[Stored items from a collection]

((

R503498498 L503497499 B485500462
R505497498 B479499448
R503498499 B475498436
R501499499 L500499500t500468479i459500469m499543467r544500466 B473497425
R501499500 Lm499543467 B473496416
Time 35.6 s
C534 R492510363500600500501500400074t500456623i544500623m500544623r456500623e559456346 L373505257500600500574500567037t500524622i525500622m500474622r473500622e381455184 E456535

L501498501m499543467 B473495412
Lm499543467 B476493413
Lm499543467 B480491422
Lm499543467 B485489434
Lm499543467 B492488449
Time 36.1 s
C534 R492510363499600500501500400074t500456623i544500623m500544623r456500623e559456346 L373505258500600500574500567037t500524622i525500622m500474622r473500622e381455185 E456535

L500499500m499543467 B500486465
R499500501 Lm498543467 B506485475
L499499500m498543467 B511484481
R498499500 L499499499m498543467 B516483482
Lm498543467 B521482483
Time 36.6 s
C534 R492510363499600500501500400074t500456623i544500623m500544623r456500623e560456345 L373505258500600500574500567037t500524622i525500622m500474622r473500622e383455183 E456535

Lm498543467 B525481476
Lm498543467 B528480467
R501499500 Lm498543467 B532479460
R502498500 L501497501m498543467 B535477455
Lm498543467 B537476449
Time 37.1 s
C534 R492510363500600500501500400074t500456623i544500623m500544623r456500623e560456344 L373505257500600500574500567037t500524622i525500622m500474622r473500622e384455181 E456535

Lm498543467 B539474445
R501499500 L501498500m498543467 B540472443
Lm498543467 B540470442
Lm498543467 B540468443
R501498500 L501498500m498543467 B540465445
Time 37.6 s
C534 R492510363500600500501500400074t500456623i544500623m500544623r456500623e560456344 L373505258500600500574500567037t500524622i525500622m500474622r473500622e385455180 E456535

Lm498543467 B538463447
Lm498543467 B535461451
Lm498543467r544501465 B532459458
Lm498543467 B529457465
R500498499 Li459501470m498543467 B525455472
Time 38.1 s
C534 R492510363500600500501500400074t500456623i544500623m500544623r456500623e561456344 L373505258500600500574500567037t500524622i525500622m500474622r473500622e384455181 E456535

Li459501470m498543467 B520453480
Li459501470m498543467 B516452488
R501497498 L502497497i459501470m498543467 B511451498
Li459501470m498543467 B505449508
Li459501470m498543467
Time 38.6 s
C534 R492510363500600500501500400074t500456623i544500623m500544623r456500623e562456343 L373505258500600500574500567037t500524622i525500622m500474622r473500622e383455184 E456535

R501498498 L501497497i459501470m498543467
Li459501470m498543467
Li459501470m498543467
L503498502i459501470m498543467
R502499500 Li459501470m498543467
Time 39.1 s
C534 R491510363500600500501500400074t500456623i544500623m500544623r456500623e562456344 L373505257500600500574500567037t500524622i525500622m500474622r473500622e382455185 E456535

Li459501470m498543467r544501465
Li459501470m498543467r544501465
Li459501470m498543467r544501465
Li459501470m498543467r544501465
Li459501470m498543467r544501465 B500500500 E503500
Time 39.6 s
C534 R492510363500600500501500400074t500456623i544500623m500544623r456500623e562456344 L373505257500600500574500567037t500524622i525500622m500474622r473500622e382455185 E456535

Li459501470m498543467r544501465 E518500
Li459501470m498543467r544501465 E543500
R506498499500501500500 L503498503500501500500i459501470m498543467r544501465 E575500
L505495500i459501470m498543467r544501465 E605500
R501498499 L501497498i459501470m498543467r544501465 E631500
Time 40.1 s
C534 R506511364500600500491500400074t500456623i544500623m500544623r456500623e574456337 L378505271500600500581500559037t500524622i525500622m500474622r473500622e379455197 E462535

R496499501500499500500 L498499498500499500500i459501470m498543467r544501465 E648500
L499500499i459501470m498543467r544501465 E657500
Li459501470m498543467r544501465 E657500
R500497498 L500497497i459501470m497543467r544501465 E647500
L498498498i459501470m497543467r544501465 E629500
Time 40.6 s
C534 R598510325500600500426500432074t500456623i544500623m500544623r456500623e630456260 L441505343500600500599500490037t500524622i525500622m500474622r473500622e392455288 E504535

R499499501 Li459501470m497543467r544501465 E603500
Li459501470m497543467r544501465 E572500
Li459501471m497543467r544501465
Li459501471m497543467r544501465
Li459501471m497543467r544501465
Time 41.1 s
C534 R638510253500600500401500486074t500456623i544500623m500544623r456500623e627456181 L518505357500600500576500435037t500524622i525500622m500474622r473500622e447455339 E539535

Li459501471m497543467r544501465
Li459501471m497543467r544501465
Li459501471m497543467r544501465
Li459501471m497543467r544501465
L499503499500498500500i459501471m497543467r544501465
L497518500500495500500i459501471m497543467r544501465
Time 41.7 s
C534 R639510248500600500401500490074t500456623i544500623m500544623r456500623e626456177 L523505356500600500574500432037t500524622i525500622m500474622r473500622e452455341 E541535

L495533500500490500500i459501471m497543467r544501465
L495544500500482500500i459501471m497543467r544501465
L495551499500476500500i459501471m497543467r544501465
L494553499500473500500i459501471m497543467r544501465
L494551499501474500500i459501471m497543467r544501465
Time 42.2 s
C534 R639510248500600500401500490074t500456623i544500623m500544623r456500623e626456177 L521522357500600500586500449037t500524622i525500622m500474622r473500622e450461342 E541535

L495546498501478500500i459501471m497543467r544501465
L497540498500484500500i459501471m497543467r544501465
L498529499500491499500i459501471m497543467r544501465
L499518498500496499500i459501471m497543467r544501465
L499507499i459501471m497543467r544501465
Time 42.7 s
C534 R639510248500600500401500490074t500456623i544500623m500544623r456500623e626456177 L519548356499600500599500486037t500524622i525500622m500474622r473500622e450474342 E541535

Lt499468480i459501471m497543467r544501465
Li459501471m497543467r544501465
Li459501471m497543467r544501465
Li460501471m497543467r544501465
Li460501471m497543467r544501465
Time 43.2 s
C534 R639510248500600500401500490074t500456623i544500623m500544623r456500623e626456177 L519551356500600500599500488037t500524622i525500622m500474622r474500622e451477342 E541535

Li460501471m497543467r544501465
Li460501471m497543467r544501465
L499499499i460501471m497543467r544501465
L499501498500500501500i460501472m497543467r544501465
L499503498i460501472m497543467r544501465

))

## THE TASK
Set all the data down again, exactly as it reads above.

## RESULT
R503498498 L503497499 B485500462
R505497498 B479499448
R503498499 B475498436
R501499499 L500499500t500468479i459500469m499543467r544500466 B473497425
R501499500 Lm499543467 B473496416
Time 35.6 s
C534 R492510363500600500501500400074t500456623i544500623m500544623r456500623e559456346 L373505257500600500574500567037t500524622i525500622m500474622r473500622e381455184 E456535

L501498501m499543467 B473495412
Lm499543467 B476493413
Lm499543467 B480491422
Lm499543467 B485489434
Lm499543467 B492488449
Time 36.1 s
C534 R492510363499600500501500400074t500456623i544500623m500544623r456500623e559456346 L373505258500600500574500567037t500524622i525500622m500474622r473500622e381455185 E456535

L500499500m499543467 B500486465
R499500501 Lm498543467 B506485475
L499499500m498543467 B511484481
R498499500 L499499499m498543467 B516483482
Lm498543467 B521482483
Time 36.6 s
C534 R492510363499600500501500400074t500456623i544500623m500544623r456500623e560456345 L373505258500600500574500567037t500524622i525500622m500474622r473500622e383455183 E456535

Lm498543467 B525481476
Lm498543467 B528480467
R501499500 Lm498543467 B532479460
R502498500 L501497501m498543467 B535477455
Lm498543467 B537476449
Time 37.1 s
C534 R492510363500600500501500400074t500456623i544500623m500544623r456500623e560456344 L373505257500600500574500567037t500524622i525500622m500474622r473500622e384455181 E456535

Lm498543467 B539474445
R501499500 L501498500m498543467 B540472443
Lm498543467 B540470442
Lm498543467 B540468443
R501498500 L501498500m498543467 B540465445
Time 37.6 s
C534 R492510363500600500501500400074t500456623i544500623m500544623r456500623e560456344 L373505258500600500574500567037t500524622i525500622m500474622r473500622e385455180 E456535

Lm498543467 B538463447
Lm498543467 B535461451
Lm498543467r544501465 B532459458
Lm498543467 B529457465
R500498499 Li459501470m498543467 B525455472
Time 38.1 s
C534 R492510363500600500501500400074t500456623i544500623m500544623r456500623e561456344 L373505258500600500574500567037t500524622i525500622m500474622r473500622e384455181 E456535

Li459501470m498543467 B520453480
Li459501470m498543467 B516452488
R501497498 L502497497i459501470m498543467 B511451498
Li459501470m498543467 B505449508
Li459501470m498543467
Time 38.6 s
C534 R492510363500600500501500400074t500456623i544500623m500544623r456500623e562456343 L373505258500600500574500567037t500524622i525500622m500474622r473500622e383455184 E456535

R501498498 L501497497i459501470m498543467
Li459501470m498543467
Li459501470m498543467
L503498502i459501470m498543467
R502499500 Li459501470m498543467
Time 39.1 s
C534 R491510363500600500501500400074t500456623i544500623m500544623r456500623e562456344 L373505257500600500574500567037t500524622i525500622m500474622r473500622e382455185 E456535

Li459501470m498543467r544501465
Li459501470m498543467r544501465
Li459501470m498543467r544501465
Li459501470m498543467r544501465
Li459501470m498543467r544501465 B500500500 E503500
Time 39.6 s
C534 R492510363500600500501500400074t500456623i544500623m500544623r456500623e562456344 L373505257500600500574500567037t500524622i525500622m500474622r473500622e382455185 E456535

Li459501470m498543467r544501465 E518500
Li459501470m498543467r544501465 E543500
R506498499500501500500 L503498503500501500500i459501470m498543467r544501465 E575500
L505495500i459501470m498543467r544501465 E605500
R501498499 L501497498i459501470m498543467r544501465 E631500
Time 40.1 s
C534 R506511364500600500491500400074t500456623i544500623m500544623r456500623e574456337 L378505271500600500581500559037t500524622i525500622m500474622r473500622e379455197 E462535

R496499501500499500500 L498499498500499500500i459501470m498543467r544501465 E648500
L499500499i459501470m498543467r544501465 E657500
Li459501470m498543467r544501465 E657500
R500497498 L500497497i459501470m497543467r544501465 E647500
L498498498i459501470m497543467r544501465 E629500
Time 40.6 s
C534 R598510325500600500426500432074t500456623i544500623m500544623r456500623e630456260 L441505343500600500599500490037t500524622i525500622m500474622r473500622e392455288 E504535

R499499501 Li459501470m497543467r544501465 E603500
Li459501470m497543467r544501465 E572500
Li459501471m497543467r544501465
Li459501471m497543467r544501465
Li459501471m497543467r544501465
Time 41.1 s
C534 R638510253500600500401500486074t500456623i544500623m500544623r456500623e627456181 L518505357500600500576500435037t500524622i525500622m500474622r473500622e447455339 E539535

Li459501471m497543467r544501465
Li459501471m497543467r544501465
Li459501471m497543467r544501465
Li459501471m497543467r544501465
L499503499500498500500i459501471m497543467r544501465
L497518500500495500500i459501471m497543467r544501465
Time 41.7 s
C534 R639510248500600500401500490074t500456623i544500623m500544623r456500623e626456177 L523505356500600500574500432037t500524622i525500622m500474622r473500622e452455341 E541535

L495533500500490500500i459501471m497543467r544501465
L495544500500482500500i459501471m497543467r544501465
L495551499500476500500i459501471m497543467r544501465
L494553499500473500500i459501471m497543467r544501465
L494551499501474500500i459501471m497543467r544501465
Time 42.2 s
C534 R639510248500600500401500490074t500456623i544500623m500544623r456500623e626456177 L521522357500600500586500449037t500524622i525500622m500474622r473500622e450461342 E541535

L495546498501478500500i459501471m497543467r544501465
L497540498500484500500i459501471m497543467r544501465
L498529499500491499500i459501471m497543467r544501465
L499518498500496499500i459501471m497543467r544501465
L499507499i459501471m497543467r544501465
Time 42.7 s
C534 R639510248500600500401500490074t500456623i544500623m500544623r456500623e626456177 L519548356499600500599500486037t500524622i525500622m500474622r473500622e450474342 E541535

Lt499468480i459501471m497543467r544501465
Li459501471m497543467r544501465
Li459501471m497543467r544501465
Li460501471m497543467r544501465
Li460501471m497543467r544501465
Time 43.2 s
C534 R639510248500600500401500490074t500456623i544500623m500544623r456500623e626456177 L519551356500600500599500488037t500524622i525500622m500474622r474500622e451477342 E541535

Li460501471m497543467r544501465
Li460501471m497543467r544501465
L499499499i460501471m497543467r544501465
L499501498500500501500i460501472m497543467r544501465
L499503498i460501472m497543467r544501465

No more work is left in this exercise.